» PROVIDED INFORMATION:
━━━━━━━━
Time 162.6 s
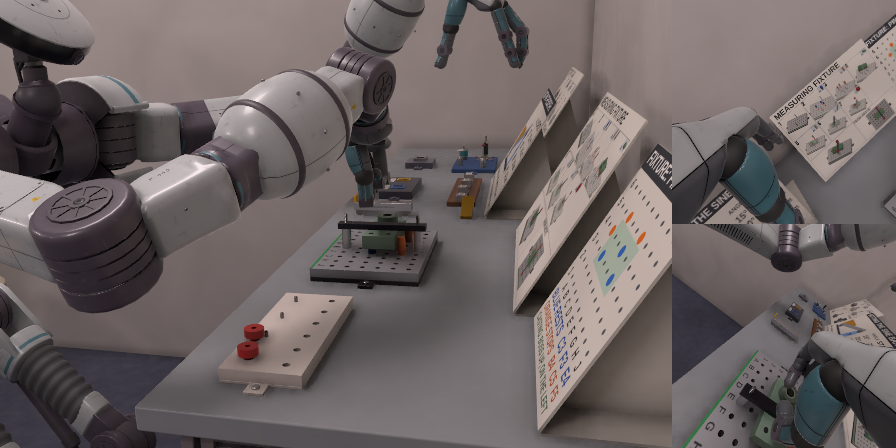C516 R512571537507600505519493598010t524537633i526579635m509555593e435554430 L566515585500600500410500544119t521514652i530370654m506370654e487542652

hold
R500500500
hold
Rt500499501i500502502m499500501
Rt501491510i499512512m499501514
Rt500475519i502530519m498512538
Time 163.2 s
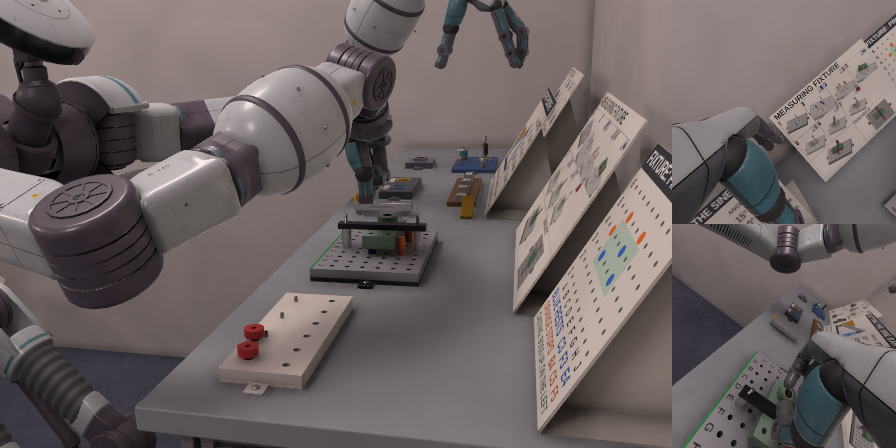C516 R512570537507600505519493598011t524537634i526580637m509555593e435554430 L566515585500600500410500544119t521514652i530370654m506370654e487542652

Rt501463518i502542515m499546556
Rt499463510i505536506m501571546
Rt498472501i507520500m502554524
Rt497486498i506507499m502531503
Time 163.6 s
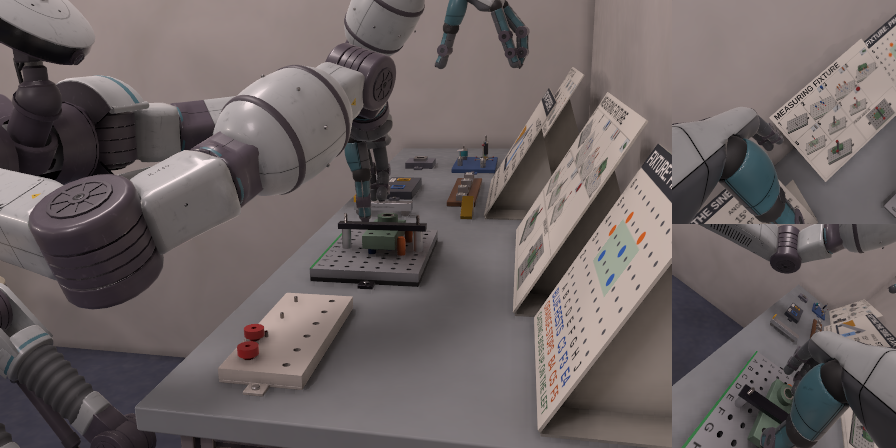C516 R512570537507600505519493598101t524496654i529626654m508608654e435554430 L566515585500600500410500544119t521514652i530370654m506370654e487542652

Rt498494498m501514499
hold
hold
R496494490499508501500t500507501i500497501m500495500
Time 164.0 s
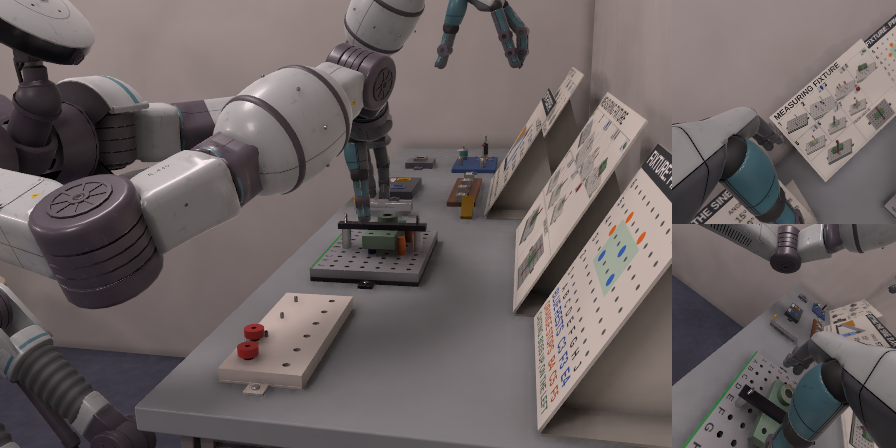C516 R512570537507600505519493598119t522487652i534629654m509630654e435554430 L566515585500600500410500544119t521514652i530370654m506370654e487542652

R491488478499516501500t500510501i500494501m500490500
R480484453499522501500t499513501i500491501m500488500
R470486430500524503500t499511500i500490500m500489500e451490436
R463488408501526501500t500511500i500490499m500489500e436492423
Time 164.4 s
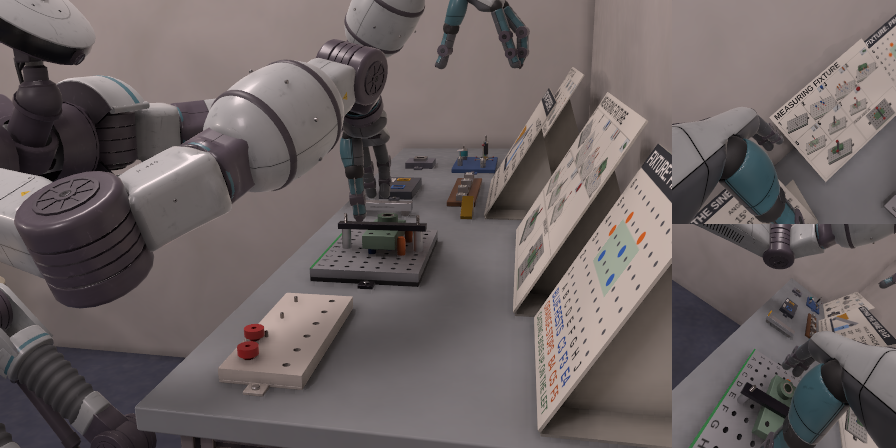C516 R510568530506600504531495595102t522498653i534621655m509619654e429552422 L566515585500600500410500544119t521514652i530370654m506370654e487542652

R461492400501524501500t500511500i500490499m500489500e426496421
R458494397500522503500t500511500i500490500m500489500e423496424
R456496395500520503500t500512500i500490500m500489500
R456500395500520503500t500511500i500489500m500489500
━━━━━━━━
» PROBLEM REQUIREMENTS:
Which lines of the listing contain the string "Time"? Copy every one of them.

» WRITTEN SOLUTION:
Time 162.6 s
Time 163.2 s
Time 163.6 s
Time 164.0 s
Time 164.4 s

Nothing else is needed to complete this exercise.